Organisierte eine prächtige Pferdeparade in Kyoto, um die Macht und das Prestige der Oda zu demonstrieren. Die Veranstaltung zeigte Mitsuhides kulturelle Verfeinerung und organisatorische Fähigkeiten. Kaiser Ogimachi nahm teil, was den Höhepunkt von Mitsuhides öffentlicher Leistung darstellte.

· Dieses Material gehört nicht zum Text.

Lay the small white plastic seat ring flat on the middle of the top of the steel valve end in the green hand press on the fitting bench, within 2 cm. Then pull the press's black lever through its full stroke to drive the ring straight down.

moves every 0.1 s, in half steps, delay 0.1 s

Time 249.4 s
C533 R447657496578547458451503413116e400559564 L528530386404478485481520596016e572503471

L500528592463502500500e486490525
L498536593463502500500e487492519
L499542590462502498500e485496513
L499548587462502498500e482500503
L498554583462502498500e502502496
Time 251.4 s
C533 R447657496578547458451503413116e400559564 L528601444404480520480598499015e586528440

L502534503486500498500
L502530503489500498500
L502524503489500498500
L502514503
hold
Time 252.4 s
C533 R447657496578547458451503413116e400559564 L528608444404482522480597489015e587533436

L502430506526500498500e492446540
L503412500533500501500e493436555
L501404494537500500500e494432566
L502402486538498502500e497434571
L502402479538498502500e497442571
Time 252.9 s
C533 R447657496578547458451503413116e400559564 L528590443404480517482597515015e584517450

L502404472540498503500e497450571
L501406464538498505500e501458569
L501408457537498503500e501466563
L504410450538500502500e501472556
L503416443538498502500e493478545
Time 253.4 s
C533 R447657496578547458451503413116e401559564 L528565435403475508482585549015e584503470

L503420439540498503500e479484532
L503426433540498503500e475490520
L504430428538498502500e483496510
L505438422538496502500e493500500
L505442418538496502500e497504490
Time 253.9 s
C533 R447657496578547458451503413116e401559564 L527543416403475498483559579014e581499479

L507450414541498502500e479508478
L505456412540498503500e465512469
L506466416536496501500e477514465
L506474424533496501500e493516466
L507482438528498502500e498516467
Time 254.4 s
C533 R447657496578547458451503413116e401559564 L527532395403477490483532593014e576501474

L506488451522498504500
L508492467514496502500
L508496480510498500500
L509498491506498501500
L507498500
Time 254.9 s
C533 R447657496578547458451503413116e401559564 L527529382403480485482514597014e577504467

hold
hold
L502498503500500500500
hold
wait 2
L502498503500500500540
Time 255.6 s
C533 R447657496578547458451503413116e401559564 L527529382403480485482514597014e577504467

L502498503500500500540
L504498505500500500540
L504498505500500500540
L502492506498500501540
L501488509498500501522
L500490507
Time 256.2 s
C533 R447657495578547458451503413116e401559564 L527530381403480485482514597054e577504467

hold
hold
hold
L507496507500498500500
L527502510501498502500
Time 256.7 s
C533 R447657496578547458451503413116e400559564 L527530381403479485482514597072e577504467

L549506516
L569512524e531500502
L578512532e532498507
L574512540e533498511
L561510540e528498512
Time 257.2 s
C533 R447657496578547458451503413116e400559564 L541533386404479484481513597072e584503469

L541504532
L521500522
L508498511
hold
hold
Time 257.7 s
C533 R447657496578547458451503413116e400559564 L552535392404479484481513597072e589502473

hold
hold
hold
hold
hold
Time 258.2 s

Einigen Berichten zufolge erlitt Mitsuhide öffentliche Demütigung in der Burg Azuchi, einschließlich eines Tritts von Nobunaga bei einem Bankett. Ob wahr oder ausgeschmückt, die Spannungen zwischen Herr und Vasall hatten einen Bruchpunkt erreicht. Die Saat des Verrats wurde gesät.
Befohlen, nach Westen zu marschieren, um Toyotomi Hideyoshi zu unterstützen, traf Mitsuhide stattdessen die schicksalhafte Entscheidung, seine Armee nach Kyoto zu wenden. Seine berühmte Erklärung 'Der Feind ist bei Honnoji' signalisierte den größten Verrat der japanischen Geschichte. Seine Motive werden bis heute debattiert.
Am 21. Juni 1582 umzingelten Mitsuhides Truppen den Honnoji-Tempel und griffen an. Nobunaga, der nur mit minimaler Wache überrascht wurde, kämpfte kurz, bevor er in den Flammen starb. Diese einzige Nacht stürzte die politische Ordnung Japans um und sicherte Mitsuhide für immer seinen Ruhm als Verräter.
Dreizehn Tage lang versuchte Mitsuhide, seine Macht zu festigen und Legitimität zu erlangen. Er suchte Unterstützung vom kaiserlichen Hof und lokalen Daimyo, aber die meisten zögerten, einem Verräter beizutreten. Seine kurze Herrschaft wurde spöttisch als 'Drei-Tage-Shogunat' bekannt.
Nach nur dreizehn Tagen von Toyotomi Hideyoshi in der Schlacht von Yamazaki besiegt. Auf der Flucht durch die Landschaft wurde Mitsuhide von Bauernbanditen in der Nähe von Ogurusu getötet. Sein Tod mit 54 Jahren beendete eine der dramatischsten und tragischsten Episoden der Geschichte.